- Born: William Catalano Jr. July 9, 1934 (age 92) San Francisco, California, U.S.
- Died: July 15, 2005 (aged 71)
- Genre: Jazz
- Occupations: Musician; music contractor; music educator;
- Instrument: Trumpet
- Years active: 1950s–2003
- Formerly of: Stan Kenton
- Education: San Francisco State University

= Bill Catalano =

American jazz trumpeter (1934–2005)

William Catalano Jr. (July 9, 1934 – July 15, 2005) was an American jazz trumpeter who performed with Stan Kenton's orchestra in the late 1950s, appearing on at least 30 original recordings as well new compilations from the Capitol, Omega, Playboy, and Verve record labels. After returning to his hometown of San Francisco, he resumed playing the local scene as a sideman, bandleader, and musical contractor, hiring local musicians for numerous touring performers and shows. Alongside his performing career, he was an educator for 41 years, teaching music to middle school and high school students in San Francisco. One of his best known private students was trumpeter Jon Faddis.

== Early life ==
Billy Catalano Jr. was born on July 9, 1934, in San Francisco, California. He grew up in a musical family. His uncles, Frankie, Johnny, and Leo Catalano, were multi-instrumentalists. Along with his father, drummer Bill Catalano Sr., they would bring the him to their gigs and challenge him to follow their lead in a constant trial by fire. By the age of 15, Catalano had played hundreds of professional gigs and gained knowledge in the Great American Songbook.

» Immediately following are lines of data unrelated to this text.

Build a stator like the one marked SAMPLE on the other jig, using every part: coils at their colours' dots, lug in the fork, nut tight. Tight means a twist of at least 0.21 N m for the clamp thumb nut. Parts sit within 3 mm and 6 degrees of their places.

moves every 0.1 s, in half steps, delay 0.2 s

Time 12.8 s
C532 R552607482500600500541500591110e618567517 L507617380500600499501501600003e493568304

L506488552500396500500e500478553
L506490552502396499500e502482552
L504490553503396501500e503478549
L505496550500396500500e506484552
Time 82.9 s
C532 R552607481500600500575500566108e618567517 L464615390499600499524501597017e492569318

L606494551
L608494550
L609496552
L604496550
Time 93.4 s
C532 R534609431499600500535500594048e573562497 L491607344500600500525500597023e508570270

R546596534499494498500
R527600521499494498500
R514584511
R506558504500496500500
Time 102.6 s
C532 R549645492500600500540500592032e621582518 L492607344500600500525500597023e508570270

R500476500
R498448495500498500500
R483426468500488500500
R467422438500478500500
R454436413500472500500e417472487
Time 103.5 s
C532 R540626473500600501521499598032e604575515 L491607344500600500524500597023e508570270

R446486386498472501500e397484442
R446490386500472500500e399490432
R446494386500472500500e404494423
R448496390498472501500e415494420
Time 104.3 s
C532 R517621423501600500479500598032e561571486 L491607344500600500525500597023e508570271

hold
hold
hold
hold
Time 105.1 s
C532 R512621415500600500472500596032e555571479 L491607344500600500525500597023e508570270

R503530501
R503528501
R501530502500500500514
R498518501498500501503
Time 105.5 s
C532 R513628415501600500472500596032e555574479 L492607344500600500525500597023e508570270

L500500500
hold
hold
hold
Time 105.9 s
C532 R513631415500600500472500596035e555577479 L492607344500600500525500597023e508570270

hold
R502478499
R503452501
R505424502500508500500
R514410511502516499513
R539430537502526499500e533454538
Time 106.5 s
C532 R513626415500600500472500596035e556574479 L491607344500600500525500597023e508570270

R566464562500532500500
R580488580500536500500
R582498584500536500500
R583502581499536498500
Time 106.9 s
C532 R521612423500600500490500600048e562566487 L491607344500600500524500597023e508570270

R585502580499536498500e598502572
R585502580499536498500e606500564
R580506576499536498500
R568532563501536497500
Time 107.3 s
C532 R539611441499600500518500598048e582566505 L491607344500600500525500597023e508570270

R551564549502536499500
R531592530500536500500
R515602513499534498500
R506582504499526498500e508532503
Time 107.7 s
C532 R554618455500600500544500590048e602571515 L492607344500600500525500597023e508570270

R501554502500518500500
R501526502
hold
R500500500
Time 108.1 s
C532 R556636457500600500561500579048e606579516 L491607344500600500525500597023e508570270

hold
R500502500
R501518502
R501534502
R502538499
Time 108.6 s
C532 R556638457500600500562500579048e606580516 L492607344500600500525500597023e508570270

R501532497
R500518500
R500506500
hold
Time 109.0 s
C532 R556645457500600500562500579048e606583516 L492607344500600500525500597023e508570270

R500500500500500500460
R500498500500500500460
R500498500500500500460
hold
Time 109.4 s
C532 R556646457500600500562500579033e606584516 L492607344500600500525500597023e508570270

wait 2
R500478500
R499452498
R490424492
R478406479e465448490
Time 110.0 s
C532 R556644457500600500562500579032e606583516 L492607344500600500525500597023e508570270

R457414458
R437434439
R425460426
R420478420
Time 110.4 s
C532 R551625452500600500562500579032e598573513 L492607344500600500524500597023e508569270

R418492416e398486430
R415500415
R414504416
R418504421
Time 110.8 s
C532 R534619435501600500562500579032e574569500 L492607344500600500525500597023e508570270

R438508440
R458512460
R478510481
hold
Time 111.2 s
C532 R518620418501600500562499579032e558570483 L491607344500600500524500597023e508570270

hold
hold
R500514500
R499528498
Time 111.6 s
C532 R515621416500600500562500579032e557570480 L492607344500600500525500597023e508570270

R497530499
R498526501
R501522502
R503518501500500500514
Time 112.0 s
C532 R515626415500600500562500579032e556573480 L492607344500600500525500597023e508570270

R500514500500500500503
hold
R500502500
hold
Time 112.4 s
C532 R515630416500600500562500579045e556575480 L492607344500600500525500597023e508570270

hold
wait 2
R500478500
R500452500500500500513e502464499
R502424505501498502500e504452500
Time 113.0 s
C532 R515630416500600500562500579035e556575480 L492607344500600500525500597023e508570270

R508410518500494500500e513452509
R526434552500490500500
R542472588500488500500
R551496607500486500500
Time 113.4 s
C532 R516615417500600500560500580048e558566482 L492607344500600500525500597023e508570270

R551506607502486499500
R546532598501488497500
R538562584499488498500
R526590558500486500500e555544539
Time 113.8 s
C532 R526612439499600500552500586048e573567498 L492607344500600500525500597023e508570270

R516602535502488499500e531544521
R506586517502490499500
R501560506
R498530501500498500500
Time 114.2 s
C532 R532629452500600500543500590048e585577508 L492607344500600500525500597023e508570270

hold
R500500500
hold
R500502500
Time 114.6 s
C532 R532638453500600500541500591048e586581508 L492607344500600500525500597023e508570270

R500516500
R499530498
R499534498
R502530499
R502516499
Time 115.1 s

After attending James Denman Middle School and Balboa High School in the late 1940s through the early 1950s, Catalano attended and graduated from San Francisco State University. He was part of the first class that relocated the college's campus from its location at Buchanan and Haight streets to its current location near Lake Merced.

== Trumpet playing and musical contracting ==
In May 1957, Catalano joined Stan Kenton's band, playing in the trumpet section alongside Ed Leddy, Lee Katzman, Sam Noto, and Phil Gilbert.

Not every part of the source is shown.